Pas question de lâcher l’affaire ! Depuis plus d’un an, les Yvelines se mobilisent pour sauver les 300 emplois de l’usine Dunlopillo, filiale du groupe Cauval, à Mantes-la-Jolie. Afin d’éviter que le fabricant de matelas ne déménage dans le Nord, le département a investi près de 10 millions d’euros en octobre 2015 pour acheter le site qu’occupe actuellement l’entreprise ainsi que celui de l’usine Ros-Casares, à Porcheville, où Dunlopillo devait déménager ses activités.

Mais, depuis mars, le groupe est placé en redressement judiciaire et les futurs repreneurs ont six mois pour déposer un dossier auprès du tribunal de commerce. « Il faut un projet sérieux et ambitieux, et je continuerai à me battre pour sauvegarder l’activité économique dans le Mantois », martèle Pierre Bédier, président (LR) du conseil départemental.

Un peu partout en France, les élus locaux se démènent pour la survie de leurs usines. Logique : il est bien plus facile de sauver ce qui existe déjà que de créer à partir de rien. Nombreux sont ceux qui y sont parvenus.

Punch Powerglide Strasbourg représente « un très bon cas de réindustrialisation et de redémarrage industriel », estimait Emmanuel Macron, ministre de l’Economie, à l’occasion d’une visite de l’entreprise en avril 2015.

Et pour cause, en 2012, l’usine General Motors de Strasbourg, qui emploie près 1 000 salariés, est à vendre.
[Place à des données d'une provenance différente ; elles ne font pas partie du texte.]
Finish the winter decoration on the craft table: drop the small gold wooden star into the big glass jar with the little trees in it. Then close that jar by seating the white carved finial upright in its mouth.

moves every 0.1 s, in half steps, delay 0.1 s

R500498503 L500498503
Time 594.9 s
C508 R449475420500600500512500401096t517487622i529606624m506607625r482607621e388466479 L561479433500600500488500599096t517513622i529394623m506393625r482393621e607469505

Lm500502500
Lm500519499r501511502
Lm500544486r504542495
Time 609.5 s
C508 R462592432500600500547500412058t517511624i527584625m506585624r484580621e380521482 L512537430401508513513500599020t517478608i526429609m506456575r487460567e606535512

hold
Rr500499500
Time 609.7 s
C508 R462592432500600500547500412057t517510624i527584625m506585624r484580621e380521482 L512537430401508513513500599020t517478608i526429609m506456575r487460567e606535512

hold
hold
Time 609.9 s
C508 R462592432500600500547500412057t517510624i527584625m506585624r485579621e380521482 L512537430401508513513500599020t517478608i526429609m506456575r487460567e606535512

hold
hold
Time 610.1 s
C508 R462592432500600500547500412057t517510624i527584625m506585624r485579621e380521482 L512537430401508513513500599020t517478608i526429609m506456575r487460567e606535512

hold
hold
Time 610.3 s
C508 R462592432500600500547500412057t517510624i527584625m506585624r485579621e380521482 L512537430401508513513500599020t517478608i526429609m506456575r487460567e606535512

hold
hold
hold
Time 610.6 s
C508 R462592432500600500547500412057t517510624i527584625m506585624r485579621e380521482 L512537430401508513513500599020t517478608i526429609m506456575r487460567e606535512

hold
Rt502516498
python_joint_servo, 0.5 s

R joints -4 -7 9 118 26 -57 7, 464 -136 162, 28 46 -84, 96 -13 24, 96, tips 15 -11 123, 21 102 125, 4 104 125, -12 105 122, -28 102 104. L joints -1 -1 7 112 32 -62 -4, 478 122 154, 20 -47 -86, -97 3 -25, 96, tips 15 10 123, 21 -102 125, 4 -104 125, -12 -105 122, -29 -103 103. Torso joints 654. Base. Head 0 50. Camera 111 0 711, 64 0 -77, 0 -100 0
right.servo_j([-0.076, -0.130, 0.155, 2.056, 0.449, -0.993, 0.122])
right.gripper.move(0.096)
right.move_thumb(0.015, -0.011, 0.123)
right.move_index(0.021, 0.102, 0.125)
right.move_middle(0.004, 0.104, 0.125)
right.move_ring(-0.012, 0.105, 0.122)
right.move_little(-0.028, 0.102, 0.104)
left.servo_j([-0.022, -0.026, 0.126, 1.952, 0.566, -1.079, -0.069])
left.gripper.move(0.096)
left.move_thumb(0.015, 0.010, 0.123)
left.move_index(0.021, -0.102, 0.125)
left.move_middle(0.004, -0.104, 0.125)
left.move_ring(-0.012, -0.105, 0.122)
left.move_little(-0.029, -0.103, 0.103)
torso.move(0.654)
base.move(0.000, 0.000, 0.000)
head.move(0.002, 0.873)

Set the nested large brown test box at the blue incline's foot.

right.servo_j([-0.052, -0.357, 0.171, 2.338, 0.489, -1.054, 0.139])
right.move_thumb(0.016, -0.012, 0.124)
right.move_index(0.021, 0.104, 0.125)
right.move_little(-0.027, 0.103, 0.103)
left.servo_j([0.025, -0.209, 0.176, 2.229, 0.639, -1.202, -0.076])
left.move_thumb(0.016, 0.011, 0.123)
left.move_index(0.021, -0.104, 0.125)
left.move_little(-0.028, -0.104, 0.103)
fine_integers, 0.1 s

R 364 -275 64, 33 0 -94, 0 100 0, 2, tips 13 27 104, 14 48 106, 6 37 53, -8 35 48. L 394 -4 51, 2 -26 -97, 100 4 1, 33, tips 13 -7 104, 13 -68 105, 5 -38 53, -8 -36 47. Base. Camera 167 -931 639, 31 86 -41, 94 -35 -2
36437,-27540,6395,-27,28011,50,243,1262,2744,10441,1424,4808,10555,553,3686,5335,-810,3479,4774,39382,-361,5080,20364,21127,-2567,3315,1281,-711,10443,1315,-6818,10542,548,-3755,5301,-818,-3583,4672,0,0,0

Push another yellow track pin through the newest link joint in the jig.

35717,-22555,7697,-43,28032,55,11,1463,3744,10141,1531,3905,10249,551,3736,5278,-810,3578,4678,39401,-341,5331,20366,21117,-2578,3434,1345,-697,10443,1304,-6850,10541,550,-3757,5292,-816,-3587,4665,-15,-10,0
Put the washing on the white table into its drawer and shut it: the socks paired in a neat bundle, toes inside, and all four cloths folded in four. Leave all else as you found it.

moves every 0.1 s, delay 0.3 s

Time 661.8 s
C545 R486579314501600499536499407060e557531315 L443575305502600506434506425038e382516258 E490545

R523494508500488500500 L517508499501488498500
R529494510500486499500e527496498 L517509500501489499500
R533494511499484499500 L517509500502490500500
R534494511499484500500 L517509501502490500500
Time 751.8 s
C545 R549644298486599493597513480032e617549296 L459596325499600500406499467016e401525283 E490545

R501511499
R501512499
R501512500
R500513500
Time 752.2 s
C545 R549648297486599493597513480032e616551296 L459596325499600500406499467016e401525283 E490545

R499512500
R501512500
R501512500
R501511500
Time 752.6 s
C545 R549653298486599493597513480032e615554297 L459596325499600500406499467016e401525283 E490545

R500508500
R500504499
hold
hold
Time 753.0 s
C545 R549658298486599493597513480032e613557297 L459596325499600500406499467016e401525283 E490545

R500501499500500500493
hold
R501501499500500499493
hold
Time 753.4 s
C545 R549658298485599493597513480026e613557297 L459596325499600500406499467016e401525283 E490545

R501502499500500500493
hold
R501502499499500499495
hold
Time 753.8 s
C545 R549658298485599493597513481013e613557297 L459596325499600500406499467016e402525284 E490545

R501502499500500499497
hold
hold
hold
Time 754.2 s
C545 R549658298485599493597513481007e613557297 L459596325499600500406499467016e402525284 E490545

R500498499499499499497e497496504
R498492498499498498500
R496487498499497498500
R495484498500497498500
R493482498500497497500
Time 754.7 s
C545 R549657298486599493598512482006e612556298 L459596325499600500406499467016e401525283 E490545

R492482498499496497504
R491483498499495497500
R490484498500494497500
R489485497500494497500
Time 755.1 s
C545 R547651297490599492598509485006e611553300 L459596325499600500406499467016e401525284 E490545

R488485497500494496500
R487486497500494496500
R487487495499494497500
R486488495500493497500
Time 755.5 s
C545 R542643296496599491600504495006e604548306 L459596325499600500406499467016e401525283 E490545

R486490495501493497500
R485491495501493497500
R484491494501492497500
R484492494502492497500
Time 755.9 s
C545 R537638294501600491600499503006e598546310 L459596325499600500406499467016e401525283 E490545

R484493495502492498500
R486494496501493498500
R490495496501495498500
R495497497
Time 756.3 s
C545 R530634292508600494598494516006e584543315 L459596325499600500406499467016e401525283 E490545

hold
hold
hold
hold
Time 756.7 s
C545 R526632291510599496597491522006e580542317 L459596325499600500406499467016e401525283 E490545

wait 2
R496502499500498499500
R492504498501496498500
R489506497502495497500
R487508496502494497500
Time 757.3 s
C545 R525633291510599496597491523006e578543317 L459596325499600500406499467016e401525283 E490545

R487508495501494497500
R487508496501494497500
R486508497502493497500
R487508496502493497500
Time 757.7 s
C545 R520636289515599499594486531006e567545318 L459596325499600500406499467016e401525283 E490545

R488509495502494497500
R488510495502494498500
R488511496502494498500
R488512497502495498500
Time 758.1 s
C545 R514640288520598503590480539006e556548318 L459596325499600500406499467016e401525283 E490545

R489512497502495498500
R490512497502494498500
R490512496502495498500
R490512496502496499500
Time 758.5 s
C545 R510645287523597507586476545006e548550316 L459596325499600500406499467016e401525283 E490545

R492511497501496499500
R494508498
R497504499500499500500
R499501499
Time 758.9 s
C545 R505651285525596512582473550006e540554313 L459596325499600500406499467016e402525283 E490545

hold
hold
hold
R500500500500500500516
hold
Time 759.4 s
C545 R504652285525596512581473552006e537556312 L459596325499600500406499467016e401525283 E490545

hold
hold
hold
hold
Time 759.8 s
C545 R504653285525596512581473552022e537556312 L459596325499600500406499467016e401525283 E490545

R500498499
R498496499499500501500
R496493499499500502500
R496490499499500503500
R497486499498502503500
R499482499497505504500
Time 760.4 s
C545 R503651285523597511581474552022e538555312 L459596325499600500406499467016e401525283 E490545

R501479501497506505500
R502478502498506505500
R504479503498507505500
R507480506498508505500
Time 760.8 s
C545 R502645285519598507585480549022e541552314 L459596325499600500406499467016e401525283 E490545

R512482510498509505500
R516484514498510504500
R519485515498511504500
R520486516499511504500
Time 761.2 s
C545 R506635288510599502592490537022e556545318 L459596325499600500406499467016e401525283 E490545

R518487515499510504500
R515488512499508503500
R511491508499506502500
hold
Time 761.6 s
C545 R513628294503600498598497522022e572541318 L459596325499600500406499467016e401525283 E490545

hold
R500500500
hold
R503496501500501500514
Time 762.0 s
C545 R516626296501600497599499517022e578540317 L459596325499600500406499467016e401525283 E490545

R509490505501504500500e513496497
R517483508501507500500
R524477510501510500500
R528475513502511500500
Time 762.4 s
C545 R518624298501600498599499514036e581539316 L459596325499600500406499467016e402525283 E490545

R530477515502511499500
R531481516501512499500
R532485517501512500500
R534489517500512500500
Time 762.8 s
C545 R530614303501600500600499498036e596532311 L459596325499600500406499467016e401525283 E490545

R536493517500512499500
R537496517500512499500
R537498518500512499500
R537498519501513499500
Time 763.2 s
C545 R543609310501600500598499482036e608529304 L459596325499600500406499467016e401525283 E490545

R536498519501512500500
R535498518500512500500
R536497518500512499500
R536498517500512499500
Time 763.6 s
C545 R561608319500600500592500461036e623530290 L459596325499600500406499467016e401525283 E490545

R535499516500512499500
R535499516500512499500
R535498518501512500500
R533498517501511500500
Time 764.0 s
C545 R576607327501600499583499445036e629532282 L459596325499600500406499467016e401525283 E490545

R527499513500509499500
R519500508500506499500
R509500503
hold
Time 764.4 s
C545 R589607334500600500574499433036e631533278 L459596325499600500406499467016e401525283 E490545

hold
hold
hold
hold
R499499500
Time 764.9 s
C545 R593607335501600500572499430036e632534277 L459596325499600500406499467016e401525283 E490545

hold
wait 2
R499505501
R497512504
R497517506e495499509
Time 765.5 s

Elle est spécialisée dans la conception et la fabrication de boîtes de vitesse automatiques et de composants pour l’automobile.

« Tous les élus se sont mobilisés, au-delà des clivages politiques, pour sensibiliser l’industriel à l’importance de la pérennisation de l’activité, et donc des emplois, expose Pascal Gaden, directeur adjoint chargé des restructurations de la région Alsace – Champagne-Ardenne – Lorraine. Ils ont aussi reçu le repreneur Punch Powerglide. L’eurométropole lui a proposé des terrains. »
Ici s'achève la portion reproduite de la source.